L’expert en océanographie va procéder, du 21 au 30 novembre prochain, à la revue des  conventions internationales et régionales du domaine main, de l’étude des documents officiels et des entretiens à Brazzaville et à Pointe Noire.

A cet effet, le Ministre  COUSSOUD-MAVOUNGOU, en  observateur averti a  autorisé l’expert,  à faire toutes les observations possibles et nécessaires.

Appréciant l’état actuel de la recherche océanographique d’un niveau assez bas, M. FONTANA a promis, voir dans quelle mesure il faut réadapter un certain nombre de programmes, de moyens à mettre en œuvre pour essayer de redynamiser toute la recherche océanographique,  en fonction  des thématiques de développement ou de protection accordée au milieu marin, pensant essentiellement aux problèmes des sources biologiques maritimes et notamment à toutes les questions qui traitent  de l’environnement maritime.

L’expert va ainsi se focaliser  sur ces deux axes,  ce qui justifie  les rencontres  qu’il va avoir avec les responsables des ministères concernés, la pêche d’un côté et l’environnement de l’autre plus l’ensemble des structures de recherche qui sont potentiellement intéressés pour travailler sur ces deux thématiques, car il faut créer un  maximum de relations  entre les instituts, fédérer toutes les forces  du pays.

« A l’époque, fin des années 1970, le centre de Pointe Noire était le centre océanographique le plus performant de la côte Ouest Africaine, c’était le centre de référence même au niveau mondial pour l’Afrique  de l’Ouest », a rappelé M. FONTANA, qui a reconnu qu’il ya du travail à faire.

Il a promis de s’y atteler en se focalisant beaucoup sur l’aspect humain,  identifier les personnes compétentes, envisager  les problèmes de formations éventuelles et essayer de rencontrer un certain nombre de partenaires étranger qui seront susceptibles d’aider la structure  dans la recherche des moyens.

L’expert en océanographie a été reçu en audience en présence de l’Ambassadeur de France au Congo, M. Bertrand COCHERY qui a rappelé  les trois thématiques ont été retenus comme prioritaires, par les Chefs d’État Congolais et Français,  pour renforcer  la coopération bilatérale entre la France et le Congo.
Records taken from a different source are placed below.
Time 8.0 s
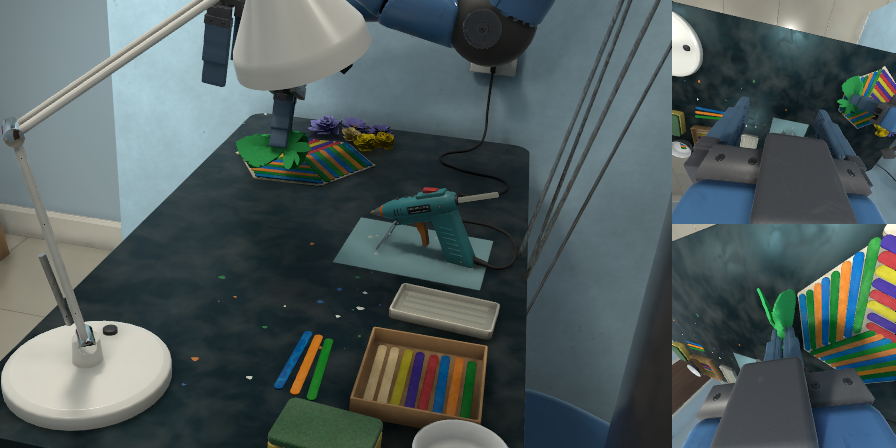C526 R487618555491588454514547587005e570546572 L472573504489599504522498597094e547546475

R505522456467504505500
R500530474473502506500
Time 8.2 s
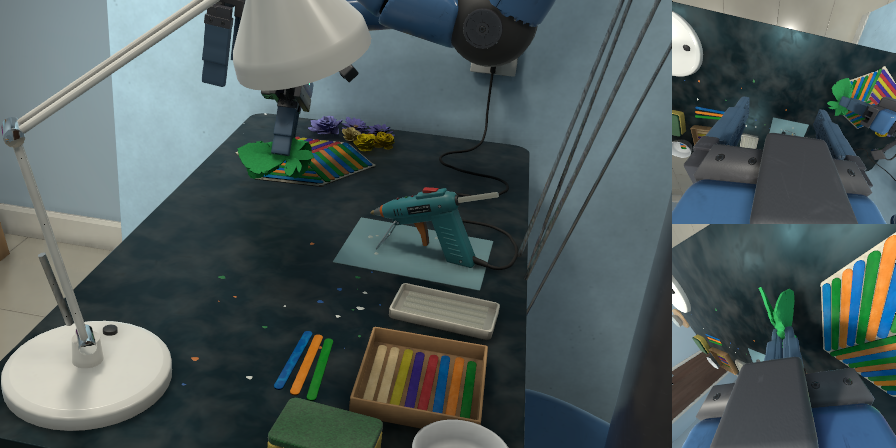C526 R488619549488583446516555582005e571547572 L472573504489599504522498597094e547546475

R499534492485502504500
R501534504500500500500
Il s’agit  du pôle enseignement supérieur, recherche éducation, un pôle  santé et un pôle environnement.

Pour ce  qui est du pôle enseignement supérieur, recherche, regroupant les ministères de l’enseignement supérieur, de l’enseignement secondaire  et de la recherche scientifique , M. COCHERY a indiqué que «  l’idée c’est  de bâtir des passerelles entre le projet qui est actuellement entrain de se développer par l’Agence Française de Développement et votre département ministériel c’est-à-dire que la reconstruction  de l’enseignement supérieur par rapport aux projets prioritaires des filières pour le Congo, faire en sorte que  l’université  comporte des branches fortes  en direction de la recherche. Ce qui va nous permettre de définir une feuille de route commune en mettant les trois ministres autour de la table,  en vue  d’arriver à quelque chose de cohérent ».

L’Ambassadeur a fait savoir que l’expertise extérieure viendra  renforcer les bases d’analyse pour le Congo et voir comment définir cela en action en choisissant des thèmes qui soient précis.